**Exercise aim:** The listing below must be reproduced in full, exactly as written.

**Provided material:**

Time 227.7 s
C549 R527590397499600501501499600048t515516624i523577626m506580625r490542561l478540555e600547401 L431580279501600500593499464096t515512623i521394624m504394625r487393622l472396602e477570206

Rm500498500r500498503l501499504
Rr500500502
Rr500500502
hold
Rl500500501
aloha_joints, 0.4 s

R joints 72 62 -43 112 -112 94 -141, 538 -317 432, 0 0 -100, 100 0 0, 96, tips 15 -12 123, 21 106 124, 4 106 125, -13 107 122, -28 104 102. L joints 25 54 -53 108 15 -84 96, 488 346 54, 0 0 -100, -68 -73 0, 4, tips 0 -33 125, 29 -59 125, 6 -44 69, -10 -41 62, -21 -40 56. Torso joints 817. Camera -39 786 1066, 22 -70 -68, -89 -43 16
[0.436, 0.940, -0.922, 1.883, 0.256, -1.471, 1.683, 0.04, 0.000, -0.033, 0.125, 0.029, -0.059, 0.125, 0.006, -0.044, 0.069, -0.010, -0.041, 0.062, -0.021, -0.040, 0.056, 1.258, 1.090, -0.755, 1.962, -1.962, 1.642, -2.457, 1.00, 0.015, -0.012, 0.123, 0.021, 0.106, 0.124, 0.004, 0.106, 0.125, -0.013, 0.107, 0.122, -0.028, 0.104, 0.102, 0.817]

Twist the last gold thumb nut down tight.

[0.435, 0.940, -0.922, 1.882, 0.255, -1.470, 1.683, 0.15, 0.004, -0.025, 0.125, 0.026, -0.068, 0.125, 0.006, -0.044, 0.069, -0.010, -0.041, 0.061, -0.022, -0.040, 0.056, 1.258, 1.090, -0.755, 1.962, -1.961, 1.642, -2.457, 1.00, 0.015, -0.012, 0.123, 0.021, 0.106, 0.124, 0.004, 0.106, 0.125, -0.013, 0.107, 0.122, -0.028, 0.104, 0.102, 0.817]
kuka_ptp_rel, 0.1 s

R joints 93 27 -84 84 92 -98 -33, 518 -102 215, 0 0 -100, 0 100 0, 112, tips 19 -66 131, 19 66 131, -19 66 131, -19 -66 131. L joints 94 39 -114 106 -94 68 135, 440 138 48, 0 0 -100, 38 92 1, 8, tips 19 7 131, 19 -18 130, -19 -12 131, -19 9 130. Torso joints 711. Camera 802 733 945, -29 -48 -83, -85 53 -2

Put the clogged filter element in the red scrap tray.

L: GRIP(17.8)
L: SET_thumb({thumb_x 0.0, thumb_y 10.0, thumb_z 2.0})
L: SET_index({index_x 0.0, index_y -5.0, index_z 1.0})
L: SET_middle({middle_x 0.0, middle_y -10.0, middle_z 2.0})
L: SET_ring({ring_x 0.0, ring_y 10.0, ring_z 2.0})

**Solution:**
Time 227.7 s
C549 R527590397499600501501499600048t515516624i523577626m506580625r490542561l478540555e600547401 L431580279501600500593499464096t515512623i521394624m504394625r487393622l472396602e477570206

Rm500498500r500498503l501499504
Rr500500502
Rr500500502
hold
Rl500500501
aloha_joints, 0.4 s

R joints 72 62 -43 112 -112 94 -141, 538 -317 432, 0 0 -100, 100 0 0, 96, tips 15 -12 123, 21 106 124, 4 106 125, -13 107 122, -28 104 102. L joints 25 54 -53 108 15 -84 96, 488 346 54, 0 0 -100, -68 -73 0, 4, tips 0 -33 125, 29 -59 125, 6 -44 69, -10 -41 62, -21 -40 56. Torso joints 817. Camera -39 786 1066, 22 -70 -68, -89 -43 16
[0.436, 0.940, -0.922, 1.883, 0.256, -1.471, 1.683, 0.04, 0.000, -0.033, 0.125, 0.029, -0.059, 0.125, 0.006, -0.044, 0.069, -0.010, -0.041, 0.062, -0.021, -0.040, 0.056, 1.258, 1.090, -0.755, 1.962, -1.962, 1.642, -2.457, 1.00, 0.015, -0.012, 0.123, 0.021, 0.106, 0.124, 0.004, 0.106, 0.125, -0.013, 0.107, 0.122, -0.028, 0.104, 0.102, 0.817]

Twist the last gold thumb nut down tight.

[0.435, 0.940, -0.922, 1.882, 0.255, -1.470, 1.683, 0.15, 0.004, -0.025, 0.125, 0.026, -0.068, 0.125, 0.006, -0.044, 0.069, -0.010, -0.041, 0.061, -0.022, -0.040, 0.056, 1.258, 1.090, -0.755, 1.962, -1.961, 1.642, -2.457, 1.00, 0.015, -0.012, 0.123, 0.021, 0.106, 0.124, 0.004, 0.106, 0.125, -0.013, 0.107, 0.122, -0.028, 0.104, 0.102, 0.817]
kuka_ptp_rel, 0.1 s

R joints 93 27 -84 84 92 -98 -33, 518 -102 215, 0 0 -100, 0 100 0, 112, tips 19 -66 131, 19 66 131, -19 66 131, -19 -66 131. L joints 94 39 -114 106 -94 68 135, 440 138 48, 0 0 -100, 38 92 1, 8, tips 19 7 131, 19 -18 130, -19 -12 131, -19 9 130. Torso joints 711. Camera 802 733 945, -29 -48 -83, -85 53 -2

Put the clogged filter element in the red scrap tray.

L: GRIP(17.8)
L: SET_thumb({thumb_x 0.0, thumb_y 10.0, thumb_z 2.0})
L: SET_index({index_x 0.0, index_y -5.0, index_z 1.0})
L: SET_middle({middle_x 0.0, middle_y -10.0, middle_z 2.0})
L: SET_ring({ring_x 0.0, ring_y 10.0, ring_z 2.0})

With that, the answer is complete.